Беспокойная и упрямая, Джес встает и начинает крадучись расхаживать по комнате, и едва не спотыкается о низкий столик. Ее парень рассказывает нам о каких-то таблетках и о каком-то спиртном, но она перебивает, а вдобавок шатается, чуть не падает и машет на него рюкзаком. А когда доходит до нас, то едва ли не выплевывает слова:
— Не ваше.
А потом — прямо мне в лицо:
— Собач-ч-чье. Дело.
И, топая, выходит из квартиры. Вторая женщина, кто бы она ни была, семенит за Джес следом.
Думаю, с моими делами я сам бы прекрасно справился. Но что-то мне подсказывает: сегодня все завернет не туда.
Больше всего меня заботит то, где же мы оказались. Квартира — на втором этаже. Главная дверь открывается на внешнюю галерею — та обегает дом по передней стене и связывает каждую квартиру с лестничной клеткой; наружный край галереи не загорожен ничем, кроме балюстрады высотой по пояс. Мы проходим по галерее к лестнице. Джес поднимается на третий этаж.
Неясно, что случилось, и у нас нет времени выяснять. Мы знаем, что Джес расстроена и агрессивна; возможно, пьяна. Что-то в ее поведении дает понять: она уже пускалась во все тяжкие. Полагаю, она способна сделать нечто опасное — себе или кому-нибудь другому.
Мы взбираемся следом и находим Джес: она привалилась к стене и сидит — и, обратившись к лестнице, выкрикивает оскорбления. Я называю ей свое имя и спрашиваю, могу ли я поговорить с ней о том, что происходит.
— Нет, едрить, не можешь.
Я уже включил рацию — и теперь она жужжит. Я на миг отступаю назад.
— «Красная база», пожалуйста, можете отправить полицию на тот адрес, где наш текущий вызов?

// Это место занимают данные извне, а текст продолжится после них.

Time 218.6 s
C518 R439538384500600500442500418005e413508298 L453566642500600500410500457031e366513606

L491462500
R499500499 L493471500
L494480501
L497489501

— Вас понял. Вы в безопасности?
— Мы — да, но наша пациентка расстроена и агрессивна.
Теперь по лестнице поднимается ее парень.
И словно кто-то щелкает выключателем — и вдруг Джес вскакивает на ноги, и пинает балконную решетку, и дергает перила, и тянется к своему парню, и, полыхая, взрывается потоком едкой, как купорос, брани, все громче и пронзительнее, пока не переходит на крик. И Джес честит своего парня бешено, и все заковыристей, и похабней, и то и дело объявляет, что-де он на нее руку поднимал, зато она-то его всего отметелила, — и угрожает, что ему и еще наваляет.